За весь этот сумбур, за жалкую любовь к музыке, за каждую крупинку "драже" в бумажном мешечке у курсистки на хорах Дворянского собрания ответишь ты, Петербург!
Память - это больная девушка-еврейка, убегающая ночью тайком от родителей на Николаевский вокзал: не увезет ли кто?
"Страховой старичок" Гешка Рабинович, как только родился, потребовал бланки для полисов и мыло Ралле. Жил он на Невском в крошечной девической квартирке. Его незаконная связь с какой-то Лизочкой умиляла всех. - Генрих Яковлевич спит, - говаривала Лизочка, приложив {50} палец к губам, и вся вспыхивала. Она, конечно, надеялась - сумасшедшей надеждой - что Генрих Яковлевич еще подрастет и проживет с ней долгие годы, что их розовый бездетный брак, освященный архиереями из кофейни Филиппова, - только начало...
А Генрих Яковлевич с легкостью болонки бегал по лестницам и страховал на дожитие.
В еврейских квартирах стоит печальная усатая тишина.
Она слагается из разговоров маятника с крошками булки на клеенчатой скатерти и серебряными подстаканниками.
Тетя Вера приходила обедать и приводила с собой отца, - старика Пергамента. За плечами тети Веры стоял миф о разорении Пергамента. У него была квартира в сорок комнат на Крещатике в Киеве. "Дом - полная чаша". На улице под сорока комнатами били копытами лошади Пергамента. Сам Пергамент "стриг купоны".
Тетя Вера - лютеранка, подпевала прихожанам в красной кирке на Мойке. В ней был холодок компаньонки, лектрисы и сестры милосердия - этой странной породы людей, враждебно привязанных к чужой жизни. Ее тонкие лютеранские губы осуждали наш домопорядок, а стародевичьи {51} букли склонялись над тарелкой куриного супа с легкой брезгливостью.

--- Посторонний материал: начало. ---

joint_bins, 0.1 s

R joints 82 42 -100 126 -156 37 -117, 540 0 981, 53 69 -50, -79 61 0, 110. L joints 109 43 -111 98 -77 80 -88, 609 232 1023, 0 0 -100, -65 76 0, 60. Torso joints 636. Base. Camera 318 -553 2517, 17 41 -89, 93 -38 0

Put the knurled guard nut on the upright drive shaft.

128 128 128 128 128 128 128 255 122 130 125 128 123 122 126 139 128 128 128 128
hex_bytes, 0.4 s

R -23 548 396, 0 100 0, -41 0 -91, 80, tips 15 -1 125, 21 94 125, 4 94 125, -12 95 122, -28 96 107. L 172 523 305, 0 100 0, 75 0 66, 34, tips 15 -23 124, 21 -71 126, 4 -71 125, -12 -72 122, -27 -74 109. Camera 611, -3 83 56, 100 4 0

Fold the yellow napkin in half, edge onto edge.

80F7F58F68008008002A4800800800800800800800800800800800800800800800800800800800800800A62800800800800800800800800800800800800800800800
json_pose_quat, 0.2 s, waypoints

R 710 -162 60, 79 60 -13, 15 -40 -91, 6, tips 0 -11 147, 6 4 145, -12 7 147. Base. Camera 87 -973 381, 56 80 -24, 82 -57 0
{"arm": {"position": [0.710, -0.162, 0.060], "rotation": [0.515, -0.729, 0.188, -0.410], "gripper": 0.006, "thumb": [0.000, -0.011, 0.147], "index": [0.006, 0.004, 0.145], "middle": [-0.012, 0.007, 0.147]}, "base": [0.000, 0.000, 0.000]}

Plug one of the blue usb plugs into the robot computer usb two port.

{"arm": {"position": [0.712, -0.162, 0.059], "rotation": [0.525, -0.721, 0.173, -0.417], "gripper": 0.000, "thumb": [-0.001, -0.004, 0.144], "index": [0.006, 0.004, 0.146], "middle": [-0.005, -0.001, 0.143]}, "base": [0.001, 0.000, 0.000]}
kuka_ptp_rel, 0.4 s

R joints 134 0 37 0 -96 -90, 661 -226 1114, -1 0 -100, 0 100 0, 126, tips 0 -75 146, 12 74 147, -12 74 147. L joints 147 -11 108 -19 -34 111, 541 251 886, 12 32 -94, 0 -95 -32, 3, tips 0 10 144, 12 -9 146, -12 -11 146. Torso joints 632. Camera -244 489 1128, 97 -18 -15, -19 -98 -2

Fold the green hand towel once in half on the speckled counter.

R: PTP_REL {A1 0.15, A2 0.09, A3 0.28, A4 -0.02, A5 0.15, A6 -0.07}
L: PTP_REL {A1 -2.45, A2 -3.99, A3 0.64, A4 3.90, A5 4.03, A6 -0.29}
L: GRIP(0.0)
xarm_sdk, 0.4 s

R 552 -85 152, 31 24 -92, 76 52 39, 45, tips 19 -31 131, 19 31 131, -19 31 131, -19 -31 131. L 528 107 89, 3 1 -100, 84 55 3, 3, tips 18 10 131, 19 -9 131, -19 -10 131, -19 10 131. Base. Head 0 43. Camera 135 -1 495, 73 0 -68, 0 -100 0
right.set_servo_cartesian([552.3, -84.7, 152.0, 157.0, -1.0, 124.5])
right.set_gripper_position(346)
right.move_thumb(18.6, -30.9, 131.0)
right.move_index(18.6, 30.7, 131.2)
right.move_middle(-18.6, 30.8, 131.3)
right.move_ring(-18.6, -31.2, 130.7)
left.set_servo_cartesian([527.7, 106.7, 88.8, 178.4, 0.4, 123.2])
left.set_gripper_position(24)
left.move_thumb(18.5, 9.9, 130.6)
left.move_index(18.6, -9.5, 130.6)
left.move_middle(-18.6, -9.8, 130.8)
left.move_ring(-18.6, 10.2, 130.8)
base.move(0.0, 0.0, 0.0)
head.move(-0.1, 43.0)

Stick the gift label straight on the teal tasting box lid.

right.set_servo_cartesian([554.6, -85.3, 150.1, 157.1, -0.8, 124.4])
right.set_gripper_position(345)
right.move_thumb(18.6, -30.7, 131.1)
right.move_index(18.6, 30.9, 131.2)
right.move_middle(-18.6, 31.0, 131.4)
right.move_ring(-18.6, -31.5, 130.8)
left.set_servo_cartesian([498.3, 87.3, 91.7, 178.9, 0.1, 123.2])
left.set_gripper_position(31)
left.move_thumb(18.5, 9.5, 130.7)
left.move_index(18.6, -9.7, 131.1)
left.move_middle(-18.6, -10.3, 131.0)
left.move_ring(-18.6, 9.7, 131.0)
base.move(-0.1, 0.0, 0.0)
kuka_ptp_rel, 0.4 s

Появляясь в доме, тетя Вера начинала машинально сострадать и предлагать свои красно-крестные услуги, словно разворачивая катушку марли и разбрасывая серпантином незримый бинт.
Ехали таратайки по твердой шоссейной дороге и топорщились, как кровельное железо, воскресные пиджаки мужчин. Ехали таратайки от "ярви" до "ярви", чтоб километры сыпались горохом, пахли спиртом и творогом. Ехали таратайки, двадцать одна и еще четыре - со старухами в черных косынках и в суконных юбках, твердых, как жесть. Нужно петь псалмы в петушиной кирке, пить черный кофий, разбавленный чистым спиртом, и той же дорогой вернуться домой.